Dimension Reduction: Cut Storage Costs Without Sacrificing Quality

OpenAI's text-embedding-3 models and several open-source models support Matryoshka Representation Learning (MRL). You can truncate to fewer dimensions while retaining most quality.

from openai import OpenAI
client = OpenAI()

# Quality vs cost tradeoff for text-embedding-3-small
# (MTEB Retrieval scores, approximate)
# 1536 dims: 53.2 (baseline)
# 1024 dims: 52.8 (-0.4)
#  512 dims: 52.1 (-1.1)
#  256 dims: 50.9 (-2.3)
# → 256 dims = <5% quality drop, 6x storage savings!

# Storage impact at 1M documents:
# 1536 dims: 1M × 1536 × 4 bytes = 6.14 GB
#  256 dims: 1M × 256 × 4 bytes = 1.02 GB
# Plus faster vector search proportional to dimension count

def get_reduced_embedding(text: str, dimensions: int = 256) -> list:
    response = client.embeddings.create(
        input=text,
        model="text-embedding-3-small",
        dimensions=dimensions
    )
    return response.data[0].embedding

# For most RAG applications, 256-512 dimensions is the sweet spot:
# - Storage cost 3-6x lower
# - Search speed 2-3x faster
# - Quality loss typically <3%

Production Embedding Pipeline

from sentence_transformers import SentenceTransformer
import numpy as np
import time

class EmbeddingPipeline:
    """Production-ready embedding pipeline"""

    def __init__(self, model_name: str = "BAAI/bge-m3"):
        self.model = SentenceTransformer(model_name)
        self.model_name = model_name
        self.is_bge = "bge" in model_name.lower()
        self.is_e5 = "e5" in model_name.lower()

    def embed_documents(self, texts: list, batch_size: int = 32) -> np.ndarray:
        """Batch embed documents for indexing"""
        all_embeddings = []

        for i in range(0, len(texts), batch_size):
            batch = texts[i:i + batch_size]

            # Model-specific prefixes matter for quality
            if self.is_bge:
                batch = [f"passage: {t}" for t in batch]

            embeddings = self.model.encode(
                batch,
                normalize_embeddings=True,
                show_progress_bar=False
            )
            all_embeddings.append(embeddings)

        return np.vstack(all_embeddings)

    def embed_query(self, query: str) -> np.ndarray:
        """Embed a single query for search"""
        if self.is_bge:
            query = f"query: {query}"
        elif self.is_e5:
            query = f"Instruct: Retrieve relevant passages\nQuery: {query}"

        return self.model.encode(query, normalize_embeddings=True)
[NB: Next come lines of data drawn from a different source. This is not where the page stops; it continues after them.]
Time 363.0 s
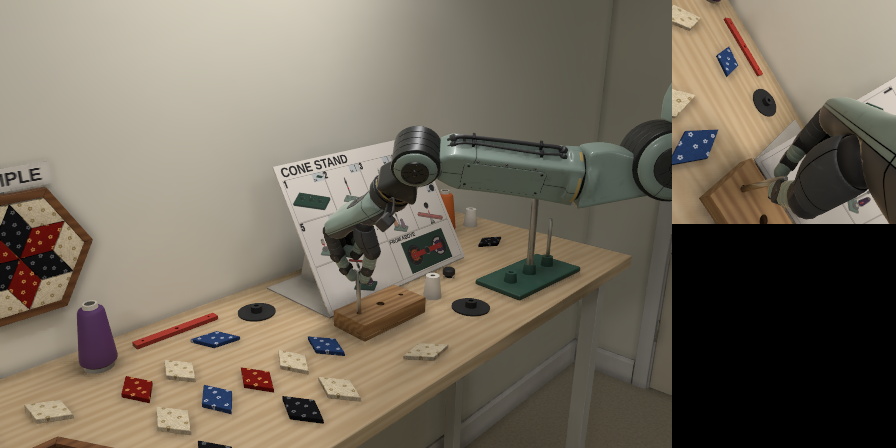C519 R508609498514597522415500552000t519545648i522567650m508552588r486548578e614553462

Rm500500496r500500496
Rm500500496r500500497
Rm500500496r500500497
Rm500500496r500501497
    def search(self, query: str, doc_embeddings: np.ndarray,
               documents: list, top_k: int = 5) -> list:
        """Semantic search over pre-computed document embeddings"""
        query_emb = self.embed_query(query)
        scores = np.dot(doc_embeddings, query_emb)
        top_indices = np.argsort(scores)[::-1][:top_k]

        return [
            {"document": documents[i], "score": float(scores[i])}
            for i in top_indices
        ]

# Usage
pipeline = EmbeddingPipeline("BAAI/bge-m3")

docs = [
    "RAG combines retrieval with language model generation",
    "Embeddings map text to dense vector representations",
    "Vector databases support approximate nearest neighbor search",
    "Prompt engineering optimizes LLM outputs"
]

# Index documents
doc_embeddings = pipeline.embed_documents(docs)

# Search
results = pipeline.search(
    "how do vector databases work?",
    doc_embeddings,
    docs,
    top_k=2
)
for r in results:
    print(f"Score: {r['score']:.3f} | {r['document']}")

Quick Decision Summary

Starting immediately: text-embedding-3-small — easiest, sufficient for most cases, $0.02/1M tokens.

Korean or Japanese is important: BGE-M3 (self-hosted) or Cohere embed-multilingual-v3.0.

Cost is the top constraint: Self-hosted BGE-M3 or nomic-embed-text-v1.5 — dramatically cheaper at scale.

Maximum quality needed: E5-mistral-7b-instruct — best open-source quality, but requires 16GB+ GPU.

Data privacy is non-negotiable: No commercial APIs. Self-hosted only.

One critical note: switching embedding models requires re-indexing your entire document store. Evaluate thoroughly before committing — changing models mid-project is expensive.